Unfortunately, much of the news coverage at the time granted primacy to the Mayor and other officials, taking their statements as fact without further investigation.

Instead, Parrish, who was a teacher and journalist in Tulsa, went around on her own and talked to residents, took in witness statements and assessed the value of buildings that were burned after the event. She later documented as much of her and others’ experiences as possible in her books “Race Riot 1921: Events of the Tulsa Disaster” and “The Nation Must Awake: My Witness to the Tulsa Race Massacre of 1921.” If it weren’t for her careful documentation, it is unlikely history would so vividly remember the massacre at all, let alone accurately.
In this way, it is clear that media coverage and other methods of spreading awareness can have an astonishing impact on what the public understands and believes.

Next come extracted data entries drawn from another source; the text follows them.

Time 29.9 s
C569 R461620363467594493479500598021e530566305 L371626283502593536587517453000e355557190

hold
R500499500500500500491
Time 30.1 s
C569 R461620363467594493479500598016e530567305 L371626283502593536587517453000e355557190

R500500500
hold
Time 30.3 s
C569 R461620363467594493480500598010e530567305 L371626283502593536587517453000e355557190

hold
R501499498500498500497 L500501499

Protests and media coverage can either go hand-in-hand or be diametrically opposed. News coverage can help to spread the message of a protest or event – without necessarily determining if that message is right or wrong – or misrepresent it completely. When protests and media coverage are in sync and things run smoothly, the protesters meet their goal of getting attention on the issue and reporters meet their goal of fairly and accurately informing the public. When they are out of sync and seemingly misunderstand each other, the situation can become volatile and inflammatory. Nevertheless, they nearly always affect each other. If protests are being reported on, more people either support or oppose them making them a much bigger topic, the bigger a protest is the more coverage it receives, and so on.

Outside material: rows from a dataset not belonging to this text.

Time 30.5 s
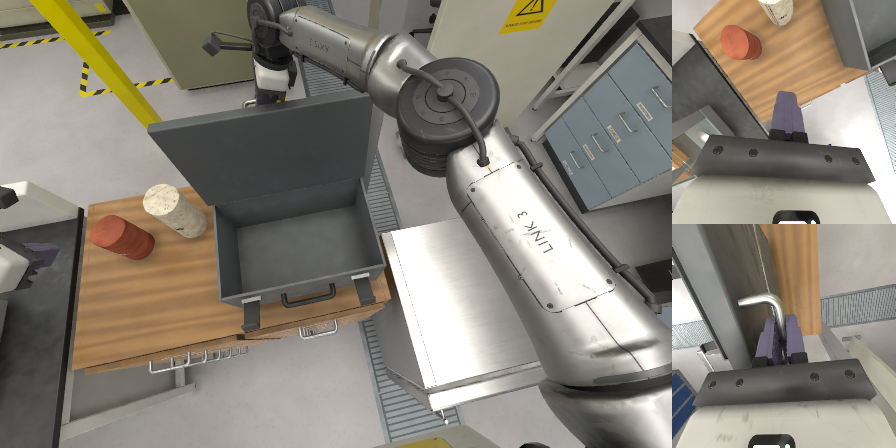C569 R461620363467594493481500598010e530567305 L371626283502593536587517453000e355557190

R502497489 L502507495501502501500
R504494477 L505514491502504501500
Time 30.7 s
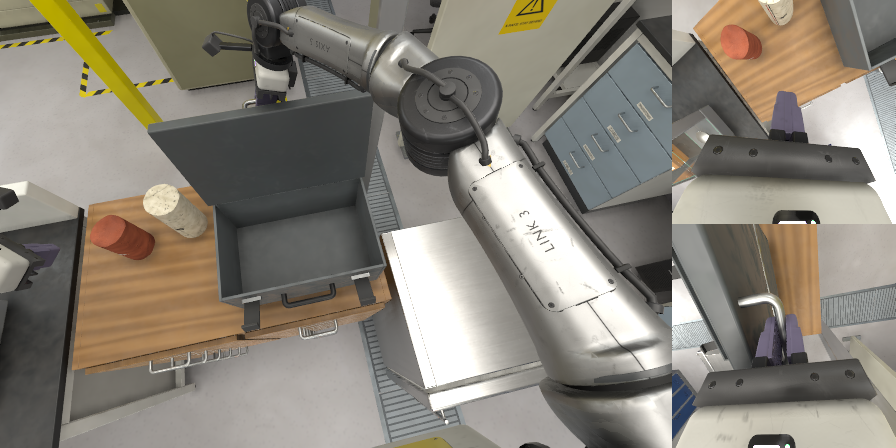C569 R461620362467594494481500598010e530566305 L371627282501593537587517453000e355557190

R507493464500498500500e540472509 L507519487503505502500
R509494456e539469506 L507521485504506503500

The statement “Black Lives Matter” is not a debate. Human rights are not something to be argued. Journalists need to avoid false equivalencies or a blind commitment to neutrality. They need to continue to amplify the voices of those they have historically considered voiceless.
We must say their names:
Trayvon Martin.
Tamir Rice.
Samuel DuBose.
Philando Castile.
Eric Garner.
Freddie Gray.
Michael Brown.
Elijah McClain.
Atatiana Jefferson.
Daunte Wright.
Ahmaud Arbery.
Breonna Taylor.
George Floyd.
Amir Locke.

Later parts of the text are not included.